- McCrea, Louisiana McCrea, Louisiana
- Coordinates: 30°52′09″N 91°47′22″W﻿ / ﻿30.86917°N 91.78944°W
- Country: United States
- State: Louisiana
- Parish: Pointe Coupee
- Elevation: 39 ft (12 m)
- Time zone: UTC-6 (Central (CST))
- • Summer (DST): UTC-5 (CDT)
- ZIP code: 70715
- Area code: 225
- GNIS feature ID: 543457
- FIPS code: 22-46965

= McCrea, Louisiana =

Unincorporated community in Louisiana

McCrea is an unincorporated community on the east bank of the Atchafalaya River in the northwestern portion of Pointe Coupee Parish, Louisiana, United States. It is located along Louisiana Highway 417, some distance north of East Krotz Springs. A post office opened here in 1902 but was discontinued in 1954.

==Etymology==
The community is named for Bob McCrea, an early settler who developed a plantation at the site prior to the Civil War.

==Geography==
McCrea is famous as the location of the last levee breach or "crevasse" of the Great Flood of 1927. As the high water of that year accumulated within the Atchafalaya River to unprecedented heights, authorities were concerned that the Mississippi River itself was attempting to shift its channel into that of the Atchafalaya. Some 2,000 men - free labor and state convicts - labored for weeks under government supervision to prevent a breach, but the McCrea levee broke at 3:15 a.m. on May 24, flooding much of Pointe Coupee, West Baton Rouge, Iberville and Assumption Parishes and forcing more than 10,000 residents from their homes. After the floodwaters receded, a new levee was built inland from the old one, curving around the crater created by the break. That body of water has since been known as.

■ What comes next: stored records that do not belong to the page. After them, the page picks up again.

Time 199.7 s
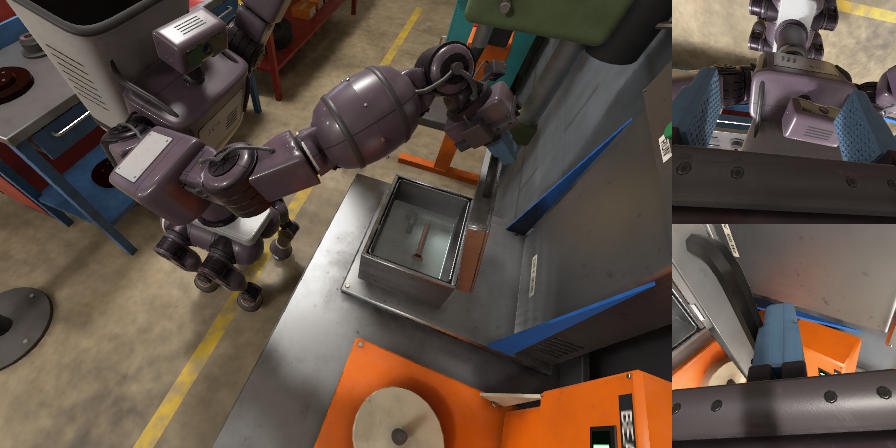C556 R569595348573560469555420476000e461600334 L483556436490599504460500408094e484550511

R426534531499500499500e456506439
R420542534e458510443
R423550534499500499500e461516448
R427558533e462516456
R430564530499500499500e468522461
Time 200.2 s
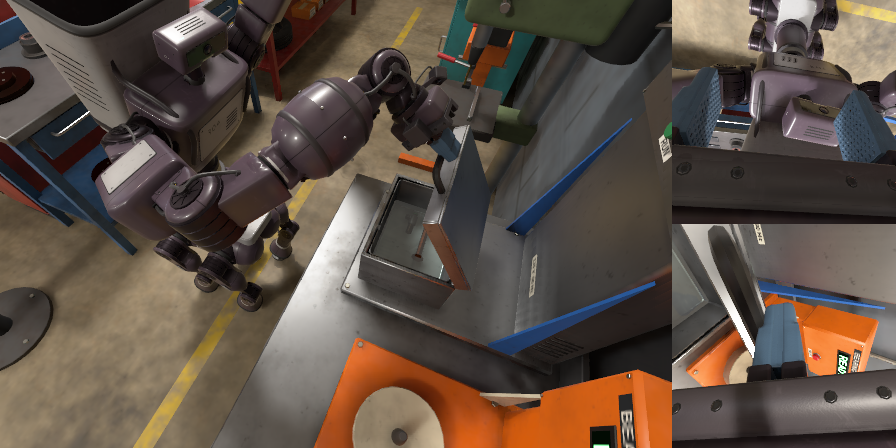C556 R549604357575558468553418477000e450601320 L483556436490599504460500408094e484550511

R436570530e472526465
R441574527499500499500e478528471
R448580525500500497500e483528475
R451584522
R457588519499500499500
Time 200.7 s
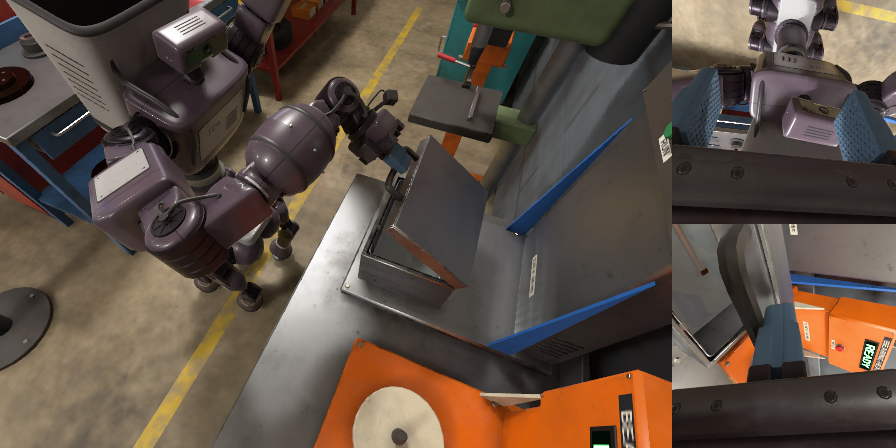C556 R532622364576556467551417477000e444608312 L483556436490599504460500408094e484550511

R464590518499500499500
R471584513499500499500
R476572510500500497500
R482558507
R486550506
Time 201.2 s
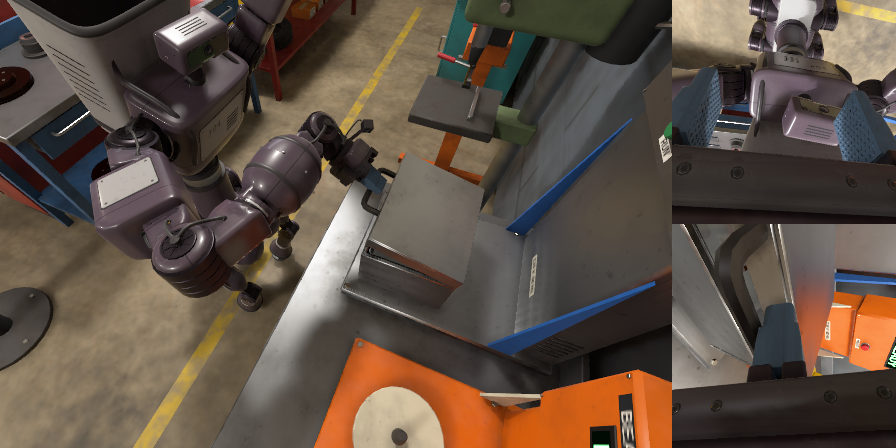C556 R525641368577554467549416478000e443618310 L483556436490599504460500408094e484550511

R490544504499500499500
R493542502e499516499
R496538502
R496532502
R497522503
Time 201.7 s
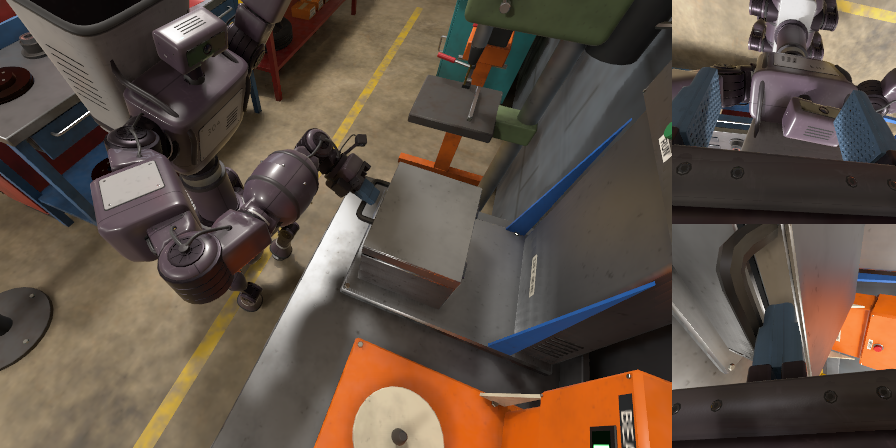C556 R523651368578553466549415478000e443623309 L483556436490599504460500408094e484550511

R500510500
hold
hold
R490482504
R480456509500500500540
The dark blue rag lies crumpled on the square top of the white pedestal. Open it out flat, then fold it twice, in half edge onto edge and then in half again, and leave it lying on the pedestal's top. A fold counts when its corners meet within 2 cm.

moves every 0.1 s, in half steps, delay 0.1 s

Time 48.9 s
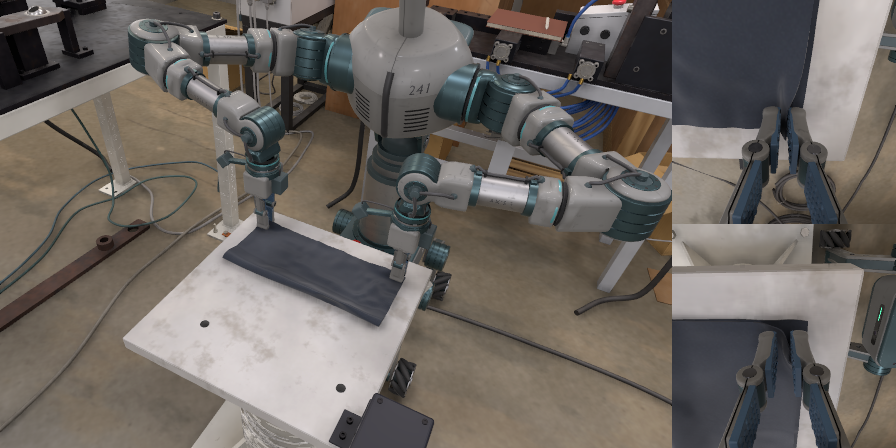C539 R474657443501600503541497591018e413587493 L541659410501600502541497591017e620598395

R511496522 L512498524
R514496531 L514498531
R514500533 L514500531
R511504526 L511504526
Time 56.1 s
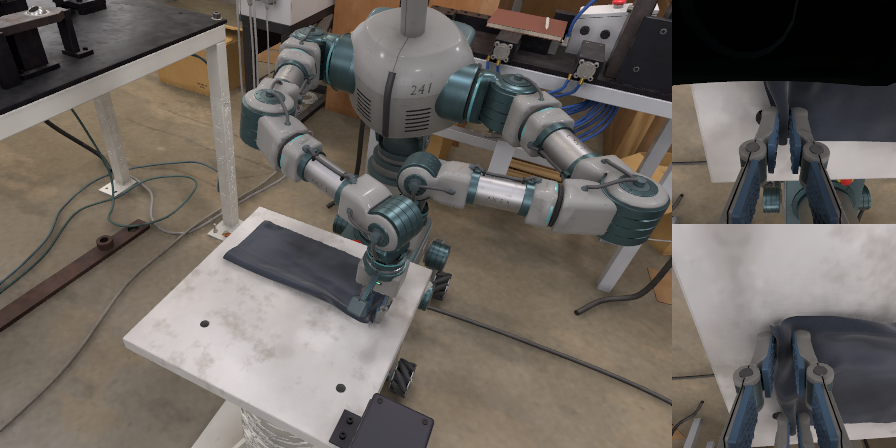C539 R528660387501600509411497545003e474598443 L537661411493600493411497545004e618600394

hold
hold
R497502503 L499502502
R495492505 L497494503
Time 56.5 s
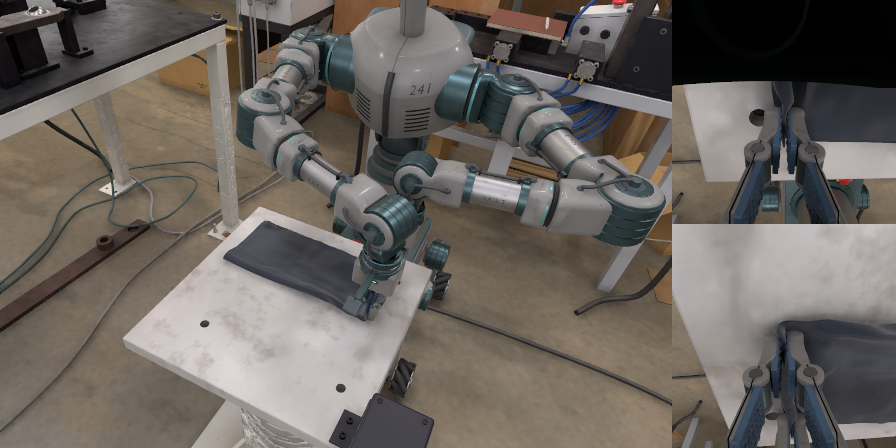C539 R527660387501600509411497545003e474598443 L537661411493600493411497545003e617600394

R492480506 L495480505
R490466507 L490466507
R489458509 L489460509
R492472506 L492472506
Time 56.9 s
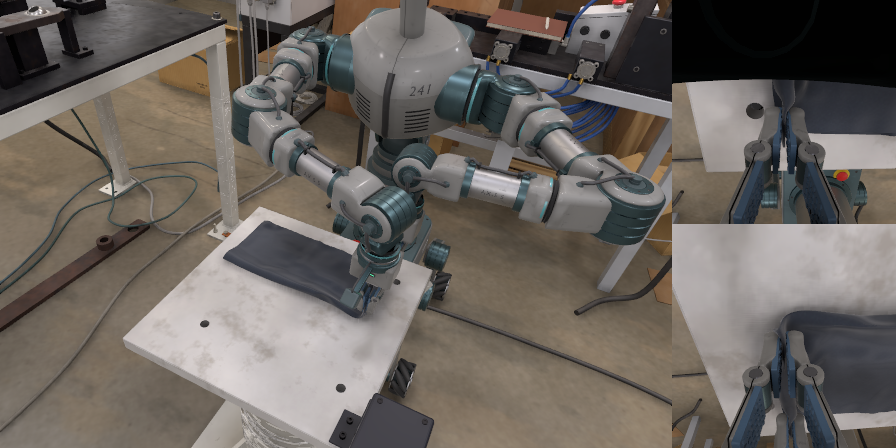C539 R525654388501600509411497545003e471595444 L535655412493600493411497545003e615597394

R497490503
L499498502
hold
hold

==Forgotten Rock Festival==
In June 1971, McCrea was the site of a sort of "mini-Woodstock," rock festival. More than 50,000 rock fans from around the nation converged on the hamlet for the "Celebration of Life" rock concert held between the levee and the Atchafalaya River. The concert was billed to last for eight days. In literally a matter of hours, the rock festival more than doubled the population of Pointe Coupee Parish. Rain, the lack of accommodations and sanitary facilities and public outrage at the actions of some of the attendees resulted in the festival ending earlier than scheduled. By its conclusion on the third day over 150,000 people gathered to enjoy the music and the amusing side shows that arrived in a variety of vehicles colorful as though it were a circus parade entering the town. A sight the neighborhood would never again see in a lifetime. Two people drowned in the fast-rushing Atchafalaya River due to a tremendous unannounced current/undertow. In order for a strong swimmer to cross the river they would have been carried 1/4 mile downstream just to reach the other side. Undercover cops made more than 100 drug busts, and one person died from a drug overdose. More than 30 acts had been announced, with Stephen Stills, John Sebastian, Chuck Berry, Ted Nugent, It's A Beautiful Day, Ike & Tina Turner, Country Joe McDonald, The Chambers Brothers, Melanie, War, Brownsville Station, Stoneground, Black Oak Arkansas, Bloodrock, Jimmy Witherspoon with Eric Burdon, Ballin' Jack, Boz Scaggs, Delaney and Bonnie, Glass Harp, Ruth Copeland and Potliquor having performed before the cancellation. Some of the acts that were scheduled included Pink Floyd, The Beach Boys, B.B. King, Joe Cocker, and Neil Young.